= Gerry Shury =

British songwriter, arranger, and record producer (1944–1978)

Gerald Roland Shury (11 August 1944 - 24 May 1978) was a British songwriter, arranger, and record producer who worked in the late 1960s and 1970s.

Shury was born in Berkhamsted, Hertfordshire, England, though some sources state Brixton, London. He started his career in the late 1960s initially as an arranger and went on to work with Barry Blue, Lynsey de Paul, Ron Roker, The Bee Gees, Biddu and The Rubettes, before becoming involved in the British soul, funk and disco scene of the 1970s. After flirting with glam rock by co-writing the UK top 10 single "Do You Wanna Dance" with Barry Blue and Ron Roker, he moved to writing in a more soul/funk/disco vein with songs such as "Guilty", a UK number 10 hit for The Pearls in 1974, as well as "Dance Little Lady Dance", which was a hit for Tina Charles, reaching number 6 on the UK Singles Chart.

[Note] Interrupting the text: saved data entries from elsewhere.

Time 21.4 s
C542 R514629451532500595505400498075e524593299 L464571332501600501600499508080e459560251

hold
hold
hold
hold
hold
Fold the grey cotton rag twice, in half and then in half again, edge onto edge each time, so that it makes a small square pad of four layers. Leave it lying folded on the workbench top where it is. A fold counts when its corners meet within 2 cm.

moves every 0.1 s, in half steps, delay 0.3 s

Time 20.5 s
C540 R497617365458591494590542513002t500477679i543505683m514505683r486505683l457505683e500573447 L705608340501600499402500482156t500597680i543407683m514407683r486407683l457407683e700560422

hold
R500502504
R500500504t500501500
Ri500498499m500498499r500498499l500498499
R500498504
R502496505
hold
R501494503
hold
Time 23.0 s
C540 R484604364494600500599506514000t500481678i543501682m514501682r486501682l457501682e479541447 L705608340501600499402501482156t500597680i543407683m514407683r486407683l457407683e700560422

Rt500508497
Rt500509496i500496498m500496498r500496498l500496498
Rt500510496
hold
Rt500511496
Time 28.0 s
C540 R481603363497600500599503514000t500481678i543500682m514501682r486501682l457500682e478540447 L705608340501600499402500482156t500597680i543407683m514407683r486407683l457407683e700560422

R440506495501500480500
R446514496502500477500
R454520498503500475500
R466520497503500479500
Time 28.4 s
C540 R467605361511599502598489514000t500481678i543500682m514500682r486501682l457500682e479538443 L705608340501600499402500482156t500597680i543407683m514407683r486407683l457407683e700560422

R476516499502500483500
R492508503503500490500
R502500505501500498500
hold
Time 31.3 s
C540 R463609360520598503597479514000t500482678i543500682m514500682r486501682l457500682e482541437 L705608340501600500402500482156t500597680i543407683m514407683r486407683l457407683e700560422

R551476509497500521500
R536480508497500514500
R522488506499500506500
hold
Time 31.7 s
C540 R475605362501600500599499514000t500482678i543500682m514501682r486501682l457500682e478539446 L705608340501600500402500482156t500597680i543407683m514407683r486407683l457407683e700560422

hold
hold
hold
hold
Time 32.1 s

Another song Shury co-penned is "Up in a Puff of Smoke" originally recorded by Polly Brown and covered by the Rubinoos. It reached number 16 on the Billboard Hot 100 and number 43 on the UK Singles Chart in 1974. He also co-wrote "Devil's Gun", an American hit for C. J. & Company, which was the first record played when Studio 54 opened on April 26, 1977. Together with Chris Rae and Ron Roker, he also wrote "Do You Believe in Love at First Sight" for Dionne Warwick.

Shury provided music for the 1972 film Hunted.

Shury died in a car crash in 1978 aged 33. According to Ron Roker, he was returning to London late at night after visiting a club in Brighton when he fell asleep at the wheel of his car, which crashed, killing him instantly.